澤田八幡宮 (篠山市澤田)

2014.12.20
中井一統特集

 平安時代創建。紀元前後、この地は沼沢池であり、地名の澤田がその証である。出没する大蛇を沈めるため、 村人は鱧(はも)を用いて祈願したのであろう奇祭が、「鱧切り祭」 である。
 整備の行き届いた境内をゆくと、 拝殿の向拝の左右向き合った阿吽の竜、 その上部の竜2頭、 さらに兎毛通しの鳳凰がまず人目を引く。 木鼻には唐獅子と獏、 飛龍も見える。 社殿の周りは、 彫り物のオンパレード。 鯛、 亀、 虎、 鹿、 兎、 鷺、 山鳩、 中国の仙人など、 とりわけ手挟みの鸛(こうのとり)は、 今まで見てきていない珍しいものだ。

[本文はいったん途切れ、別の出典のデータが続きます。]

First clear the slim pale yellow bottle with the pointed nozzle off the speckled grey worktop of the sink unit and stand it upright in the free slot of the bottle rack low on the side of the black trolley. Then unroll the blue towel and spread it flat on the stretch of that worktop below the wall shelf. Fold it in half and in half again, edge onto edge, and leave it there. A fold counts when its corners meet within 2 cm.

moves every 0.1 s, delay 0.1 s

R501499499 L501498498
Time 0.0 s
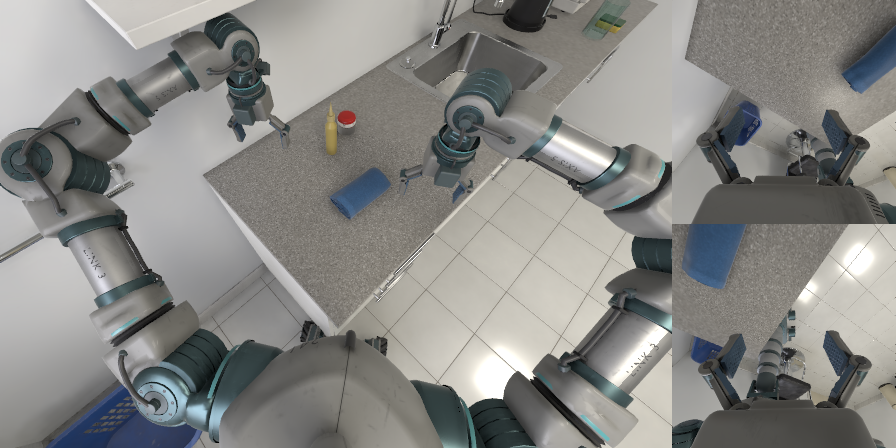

 脇障子には、 5代目中井丈五郎正忠、 6代目中井文五郎正貞、 後の中井権次橘正貞の銘が彫ってある。 1800年初期の制作と思われる。 正忠50―60歳代、 正貞は元服前後の20歳ごろではなかろうか。 ともあれ、 脇障子の彫り物とその銘は、 2人のコラボレーションの秀逸である。